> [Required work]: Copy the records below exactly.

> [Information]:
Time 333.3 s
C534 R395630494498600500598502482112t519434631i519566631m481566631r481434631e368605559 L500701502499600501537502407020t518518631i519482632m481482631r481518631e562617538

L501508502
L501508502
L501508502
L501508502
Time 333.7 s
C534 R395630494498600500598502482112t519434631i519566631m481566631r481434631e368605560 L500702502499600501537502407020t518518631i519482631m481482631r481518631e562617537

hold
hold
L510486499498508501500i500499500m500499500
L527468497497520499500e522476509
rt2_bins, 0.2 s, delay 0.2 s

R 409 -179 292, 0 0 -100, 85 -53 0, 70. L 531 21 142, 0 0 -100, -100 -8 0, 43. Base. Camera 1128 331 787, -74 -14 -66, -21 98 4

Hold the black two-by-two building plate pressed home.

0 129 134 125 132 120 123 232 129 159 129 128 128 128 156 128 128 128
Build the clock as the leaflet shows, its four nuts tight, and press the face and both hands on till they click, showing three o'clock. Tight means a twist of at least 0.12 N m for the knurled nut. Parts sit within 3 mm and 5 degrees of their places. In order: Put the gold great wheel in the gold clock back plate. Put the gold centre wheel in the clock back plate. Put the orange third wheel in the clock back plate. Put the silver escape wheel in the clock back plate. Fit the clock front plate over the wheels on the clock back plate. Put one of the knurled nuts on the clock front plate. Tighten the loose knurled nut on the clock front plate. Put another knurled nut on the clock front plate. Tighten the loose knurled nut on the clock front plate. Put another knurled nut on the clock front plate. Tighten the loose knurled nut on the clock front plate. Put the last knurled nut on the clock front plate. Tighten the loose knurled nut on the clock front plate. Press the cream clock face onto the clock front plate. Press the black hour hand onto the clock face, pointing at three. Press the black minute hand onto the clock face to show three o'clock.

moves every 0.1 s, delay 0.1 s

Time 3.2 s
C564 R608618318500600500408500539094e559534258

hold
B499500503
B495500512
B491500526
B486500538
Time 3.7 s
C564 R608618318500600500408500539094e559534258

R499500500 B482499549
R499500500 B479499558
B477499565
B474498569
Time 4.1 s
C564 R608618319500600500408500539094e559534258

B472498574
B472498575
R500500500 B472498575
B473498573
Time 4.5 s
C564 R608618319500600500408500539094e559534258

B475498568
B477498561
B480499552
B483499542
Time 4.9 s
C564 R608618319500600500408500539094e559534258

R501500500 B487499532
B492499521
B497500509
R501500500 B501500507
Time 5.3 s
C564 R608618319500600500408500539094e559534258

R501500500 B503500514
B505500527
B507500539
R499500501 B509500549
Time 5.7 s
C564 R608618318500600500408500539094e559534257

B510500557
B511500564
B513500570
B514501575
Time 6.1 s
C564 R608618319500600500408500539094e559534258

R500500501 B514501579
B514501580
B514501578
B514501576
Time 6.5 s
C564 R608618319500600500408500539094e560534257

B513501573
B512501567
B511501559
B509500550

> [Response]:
Time 333.3 s
C534 R395630494498600500598502482112t519434631i519566631m481566631r481434631e368605559 L500701502499600501537502407020t518518631i519482632m481482631r481518631e562617538

L501508502
L501508502
L501508502
L501508502
Time 333.7 s
C534 R395630494498600500598502482112t519434631i519566631m481566631r481434631e368605560 L500702502499600501537502407020t518518631i519482631m481482631r481518631e562617537

hold
hold
L510486499498508501500i500499500m500499500
L527468497497520499500e522476509
rt2_bins, 0.2 s, delay 0.2 s

R 409 -179 292, 0 0 -100, 85 -53 0, 70. L 531 21 142, 0 0 -100, -100 -8 0, 43. Base. Camera 1128 331 787, -74 -14 -66, -21 98 4

Hold the black two-by-two building plate pressed home.

0 129 134 125 132 120 123 232 129 159 129 128 128 128 156 128 128 128
Build the clock as the leaflet shows, its four nuts tight, and press the face and both hands on till they click, showing three o'clock. Tight means a twist of at least 0.12 N m for the knurled nut. Parts sit within 3 mm and 5 degrees of their places. In order: Put the gold great wheel in the gold clock back plate. Put the gold centre wheel in the clock back plate. Put the orange third wheel in the clock back plate. Put the silver escape wheel in the clock back plate. Fit the clock front plate over the wheels on the clock back plate. Put one of the knurled nuts on the clock front plate. Tighten the loose knurled nut on the clock front plate. Put another knurled nut on the clock front plate. Tighten the loose knurled nut on the clock front plate. Put another knurled nut on the clock front plate. Tighten the loose knurled nut on the clock front plate. Put the last knurled nut on the clock front plate. Tighten the loose knurled nut on the clock front plate. Press the cream clock face onto the clock front plate. Press the black hour hand onto the clock face, pointing at three. Press the black minute hand onto the clock face to show three o'clock.

moves every 0.1 s, delay 0.1 s

Time 3.2 s
C564 R608618318500600500408500539094e559534258

hold
B499500503
B495500512
B491500526
B486500538
Time 3.7 s
C564 R608618318500600500408500539094e559534258

R499500500 B482499549
R499500500 B479499558
B477499565
B474498569
Time 4.1 s
C564 R608618319500600500408500539094e559534258

B472498574
B472498575
R500500500 B472498575
B473498573
Time 4.5 s
C564 R608618319500600500408500539094e559534258

B475498568
B477498561
B480499552
B483499542
Time 4.9 s
C564 R608618319500600500408500539094e559534258

R501500500 B487499532
B492499521
B497500509
R501500500 B501500507
Time 5.3 s
C564 R608618319500600500408500539094e559534258

R501500500 B503500514
B505500527
B507500539
R499500501 B509500549
Time 5.7 s
C564 R608618318500600500408500539094e559534257

B510500557
B511500564
B513500570
B514501575
Time 6.1 s
C564 R608618319500600500408500539094e559534258

R500500501 B514501579
B514501580
B514501578
B514501576
Time 6.5 s
C564 R608618319500600500408500539094e560534257

B513501573
B512501567
B511501559
B509500550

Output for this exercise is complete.